Summary of the Invention
[0007] It maybe object of the present invention to make it possible to safely acquire smoke
situations.
[0008] This object is achieved by the subject-matter of the independent claims.
[0009] Smoke situations can for example arise as a result of a fire, a smouldering fire,
or smouldering. Melting processes where there are no flames involved can also generate
such smoke.
[0010] According to one exemplary embodiment of the present invention, a smoke alarm system
for an aircraft is provided, which smoke alarm system comprises a camera module, a
smoke warning transmitter and a housing. According to one aspect of this embodiment,
the camera module and the smoke warning transmitter are arranged in the same housing.

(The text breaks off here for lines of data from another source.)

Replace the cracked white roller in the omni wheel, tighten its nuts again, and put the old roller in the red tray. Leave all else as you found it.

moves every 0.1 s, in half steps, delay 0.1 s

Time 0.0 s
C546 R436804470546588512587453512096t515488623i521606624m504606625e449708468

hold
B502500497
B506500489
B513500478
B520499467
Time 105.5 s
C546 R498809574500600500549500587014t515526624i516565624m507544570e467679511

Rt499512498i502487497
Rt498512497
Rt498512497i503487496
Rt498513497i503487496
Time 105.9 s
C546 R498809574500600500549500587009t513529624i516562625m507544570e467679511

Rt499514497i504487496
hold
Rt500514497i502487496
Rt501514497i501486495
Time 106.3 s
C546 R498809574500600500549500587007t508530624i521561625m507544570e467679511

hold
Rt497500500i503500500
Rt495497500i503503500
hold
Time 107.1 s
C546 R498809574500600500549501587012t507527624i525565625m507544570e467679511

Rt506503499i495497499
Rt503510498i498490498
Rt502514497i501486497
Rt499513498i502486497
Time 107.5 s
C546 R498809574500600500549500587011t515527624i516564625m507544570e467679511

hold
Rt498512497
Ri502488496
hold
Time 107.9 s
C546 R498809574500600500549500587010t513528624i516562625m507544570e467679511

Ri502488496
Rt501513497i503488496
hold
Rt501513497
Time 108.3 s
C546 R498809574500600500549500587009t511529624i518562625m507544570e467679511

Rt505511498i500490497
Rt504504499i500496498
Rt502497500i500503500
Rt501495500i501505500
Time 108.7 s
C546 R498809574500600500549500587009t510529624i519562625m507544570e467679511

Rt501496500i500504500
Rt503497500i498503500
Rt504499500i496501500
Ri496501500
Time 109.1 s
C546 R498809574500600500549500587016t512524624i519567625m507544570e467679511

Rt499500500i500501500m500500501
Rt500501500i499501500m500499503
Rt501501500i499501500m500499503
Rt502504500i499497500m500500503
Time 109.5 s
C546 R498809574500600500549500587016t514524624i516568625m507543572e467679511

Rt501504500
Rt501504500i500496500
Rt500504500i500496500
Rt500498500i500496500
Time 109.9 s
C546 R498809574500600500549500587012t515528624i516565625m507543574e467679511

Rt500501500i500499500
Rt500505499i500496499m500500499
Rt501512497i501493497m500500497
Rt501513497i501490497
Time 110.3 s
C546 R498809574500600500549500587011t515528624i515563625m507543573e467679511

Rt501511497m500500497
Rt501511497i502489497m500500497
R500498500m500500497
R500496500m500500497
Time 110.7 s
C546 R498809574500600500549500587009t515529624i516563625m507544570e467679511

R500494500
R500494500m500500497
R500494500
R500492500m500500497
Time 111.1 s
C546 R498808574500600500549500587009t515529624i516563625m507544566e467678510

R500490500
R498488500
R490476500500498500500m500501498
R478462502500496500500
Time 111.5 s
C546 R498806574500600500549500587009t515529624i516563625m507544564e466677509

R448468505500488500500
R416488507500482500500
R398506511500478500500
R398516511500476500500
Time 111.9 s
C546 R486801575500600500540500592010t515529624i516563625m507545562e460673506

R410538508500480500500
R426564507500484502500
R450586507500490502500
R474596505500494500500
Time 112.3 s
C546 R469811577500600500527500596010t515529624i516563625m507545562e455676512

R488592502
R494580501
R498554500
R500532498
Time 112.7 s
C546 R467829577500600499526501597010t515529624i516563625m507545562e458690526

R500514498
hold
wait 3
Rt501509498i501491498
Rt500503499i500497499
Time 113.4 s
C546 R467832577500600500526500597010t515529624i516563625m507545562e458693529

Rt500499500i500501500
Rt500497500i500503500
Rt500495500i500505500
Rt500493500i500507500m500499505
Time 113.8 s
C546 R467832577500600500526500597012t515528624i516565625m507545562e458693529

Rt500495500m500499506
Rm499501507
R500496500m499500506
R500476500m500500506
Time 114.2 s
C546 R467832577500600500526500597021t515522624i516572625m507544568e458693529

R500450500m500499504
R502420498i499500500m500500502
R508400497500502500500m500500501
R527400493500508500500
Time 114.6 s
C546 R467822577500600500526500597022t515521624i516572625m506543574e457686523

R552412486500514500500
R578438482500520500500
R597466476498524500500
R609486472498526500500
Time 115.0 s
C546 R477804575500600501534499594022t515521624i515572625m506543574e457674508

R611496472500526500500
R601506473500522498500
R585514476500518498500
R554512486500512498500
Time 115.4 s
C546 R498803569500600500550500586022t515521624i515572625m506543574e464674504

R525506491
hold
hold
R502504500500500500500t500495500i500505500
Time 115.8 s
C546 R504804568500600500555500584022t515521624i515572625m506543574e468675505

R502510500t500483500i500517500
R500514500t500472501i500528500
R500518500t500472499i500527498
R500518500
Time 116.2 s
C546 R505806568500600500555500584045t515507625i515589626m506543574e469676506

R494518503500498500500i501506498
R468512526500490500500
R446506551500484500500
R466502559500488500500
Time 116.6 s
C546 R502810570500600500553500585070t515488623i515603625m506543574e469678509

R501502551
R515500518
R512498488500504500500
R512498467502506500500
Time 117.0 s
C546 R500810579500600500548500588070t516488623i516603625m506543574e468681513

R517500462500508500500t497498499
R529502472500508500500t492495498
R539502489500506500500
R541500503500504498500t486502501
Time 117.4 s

[0011] In an advantageous way, the arrangement of the camera module or of a camera and of
the smoke warning transmitter, which functions for example according to the diffused-light
principle, in a housing can lead to reduced installation expenditure and reduced space
requirements. This may particularly be advantageous in conditions of burn-out-proof
spaces. Furthermore, improved and safe acquisition of smoke situations can be achieved
because the smoke warning transmitter and the camera module essentially have the same
perspective.
[0012] According to a further exemplary embodiment of the present invention, the camera
module and the smoke warning transmitter are designed such that they can be connected
to a single computer unit.
[0013] The above may make possible simple processing of the output signals of the camera
module and of the smoke warning transmitter by means of a single computer unit, for
example a centrally arranged computer unit, wherein for example the provision of individual
computer units, one for the camera module and one for the smoke warning transmitter,
becomes obsolete.
[0014] According to a further exemplary embodiment of the present invention, the camera
module, the smoke warning transmitter or the housing are designed to be affixed to
a cabin roof region of the aircraft.
[0015] As a result of the perspective or view from above into the region to be monitored,
in many cases areas that are not visible or blind spots can be reduced in size. Furthermore,
any problem due to edges or projections which would cause coverage gaps resulting
from load situations is reduced.
[0016] According to a further exemplary embodiment of the present invention, the camera
module or a corresponding camera comprises a fisheye lens which makes it possible
to monitor a large region by means of a single smoke alarm system.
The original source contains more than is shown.